I remember the day vividly. It was one of those
long, intensely hot summer days where time seems to weaken its
pace and any movement becomes greatly exaggerated. I was alone,
such as I usually was, and had decided to ponder on my normality
as a sin while walking through a brief stand of woods near my
house.
It was then, while feeling rather weighted down
by the prospect of eternal boredom, that a bee seemed to have
dived down directly from the center of the sun like a kamikaze
pilot in perfect aim with my right eye. With my reflexes being
average, I was unable to move out of the way in time and suffered
a sting just beneath the eyelash. My eye immediately swelled up
and the poison sewed it shut so that no light dared penetrate
its seal.
My perspective drastically changed. It was as if
a filter had been removed. The one filter that was of a cynical
color, which darkened every passing moment just enough so that
it was no longer spectacular, was gone. No longer was the world
encouraged to be miserably mediocre.
All of a sudden the sky was magnificent in its delicate
blue. White clouds that before seemed dull interruptions provoking
rain, now were wondrous hieroglyphics communicating small words
of wisdom in their passing. Everything was so vibrant, not only
in appearance, but in meaning as well.
The trees, the bark of the trees, the ants crawling
on the bark of the trees, each possessed a singular strand of
hope. Each seemed connected, thus making the whole one glorious
picture. I was stunned. Never before had life invited such understanding.
It had always been lukewarm and sufficiently confusing.
I feared for a moment that the sting was making
me delirious, that I would soon drift from consciousness and this
was the teaser before the ending.
But such a thought in such a state of mind subsides
rather quickly. I continued walking, my curiosity swelling, unconcerned
with my swollen left eye. Each step was a new discovery. The sound
of the birds filled my heart with joy, when before I found them
vaguely irritating.
Everywhere I looked, maps once hidden were clear
and concise, revealing themselves to me. Simplicity was abundant
and it was within this simplicity, within the iridescent spirals
of a cobweb or the fracture of light against the crown of a tree,
the way a bee's economy was brilliantly refined, that I began
to feel comforted, unashamed to be alive.
I walked along completely absorbed until I found
myself at the edge of the woods standing before a partially hatched
development of new housing in which I lived. An optimistic sign
reading "Welcome to Happy Acres: Affordable Luxury Living"
sprung from the earth like an anxious weed. It was slightly crooked,
eliciting from the type a dry sort of idealism that rarely succeeds
when driven by the entrepreneurial spirit.
Nonetheless, the few homes that had already been
realized stood erect, digesting the American dream. The rhythm
of hopscotch melody combined with the machine-gun spray of sprinklers
replaced the song of the birds. Manicured lawns with precision
perennials enhancing the fertilizer deep-green shade of the grass
invited one to stop and observe and think about art as a suburban
phenomenon.
There were dad car-washers whistling while waxing
cherry red machines. Soapy water was taking the path of least
resistance, down the driveway, settling into the cracks of the
sidewalks where a barefooted child held a collection of white
bubbles in the palm of her hand and blew them in the opposite
direction of the wind.
I was the recipient of a friendly wave. It was silent
and unforced. I waved back. There was a sense of patriotism that
the mailboxes exuded, and the squirrels that would rest if only
for a second beneath the shade of a newly planted tree, rested
knowing that the world is indeed choreographed and that God needs
good dancers.
I eventually made my way to the front of my house.

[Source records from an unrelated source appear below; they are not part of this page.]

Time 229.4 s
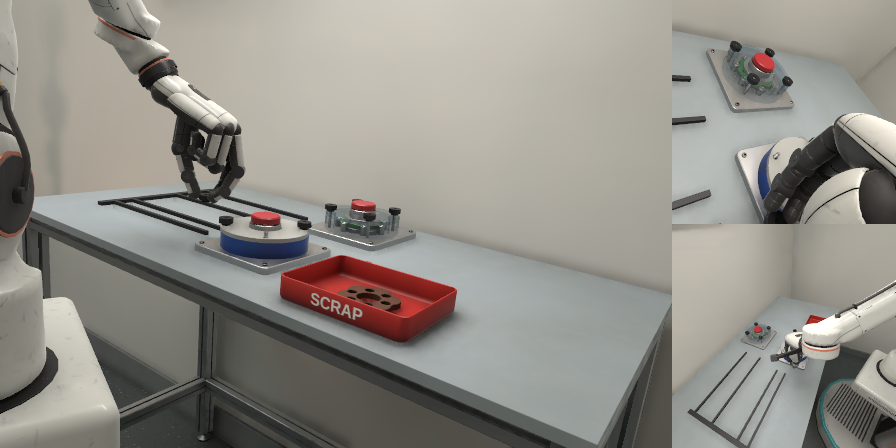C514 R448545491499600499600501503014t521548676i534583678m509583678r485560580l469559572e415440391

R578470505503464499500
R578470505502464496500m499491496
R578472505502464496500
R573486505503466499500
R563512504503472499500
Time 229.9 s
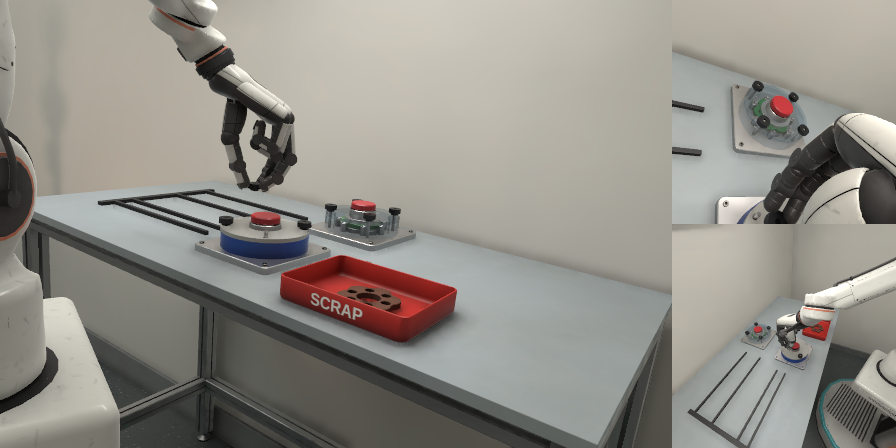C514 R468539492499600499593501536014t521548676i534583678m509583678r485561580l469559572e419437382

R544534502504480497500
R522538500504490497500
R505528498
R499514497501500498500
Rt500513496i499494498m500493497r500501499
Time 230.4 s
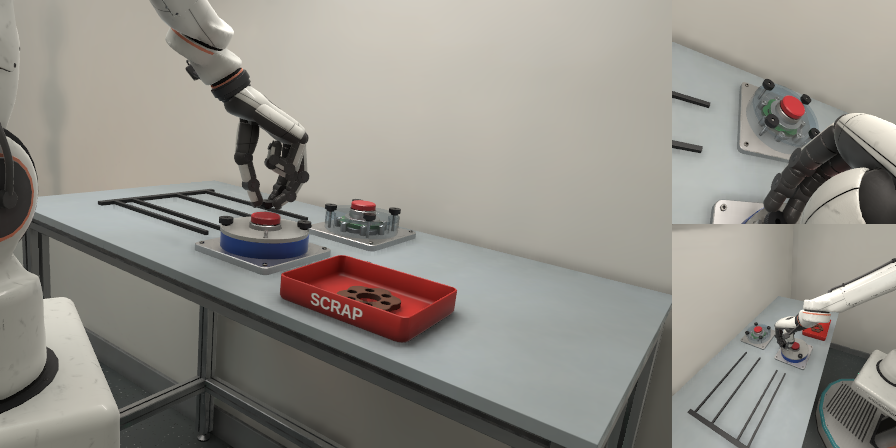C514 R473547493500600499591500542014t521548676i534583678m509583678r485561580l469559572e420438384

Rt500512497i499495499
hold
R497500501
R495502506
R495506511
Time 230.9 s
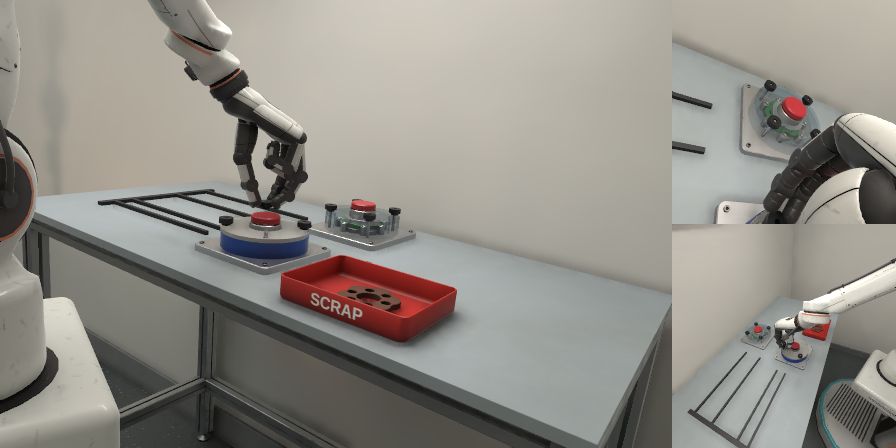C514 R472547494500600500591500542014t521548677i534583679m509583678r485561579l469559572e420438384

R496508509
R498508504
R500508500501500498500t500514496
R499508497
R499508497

My mother was outside with her gardening gloves pulling at stubborn
dandelions. I thought for a moment about relative beauty. She
looked up at me; sweat slowly trickled down her favorite pink
paisley scarf. I smiled, wanting to communicate to her how I felt,
how everything felt different, how I felt alive for the first
time ever.
But my mother, driven by her maternal instinct,
immediately sprang to her feet, immune to any revelation other
than the fact that her only son's eye was swollen by the likes
of some lazy-fisted neighborhood boy.
"Honey, your eye. What happened to your eye?"
Oh the bee sting, my mind dully reminded.
"Did one of the boys hit you? Tell me who it
was; was it Donny Kincaid, that little ... Im going to talk
to his parents right now."
She took her gloves off and touched my face ever
so gently in the way only a mother is able.
"Mom, I am fine. In fact, I have never been
better. Nobody hit me, I was stung by a bee."
"A bee. Your eye is awfully swollen for a bee
sting. You may be having an allergic reaction. Yes, you're having
an allergic reaction. Honey, get into the car. I'm taking you
to the hospital."
She began to pace frantically.
"OK, my keys. Where are my keys?"
I calmly touched her shoulder in the middle of one
of her nervous strides.
"Mom, I am fine. I am not allergic to bees."
"Oh, honey, you dont know that. You have
never been stung before. Your father, Im calling your father.
Where is the phone? Your father will know what to do."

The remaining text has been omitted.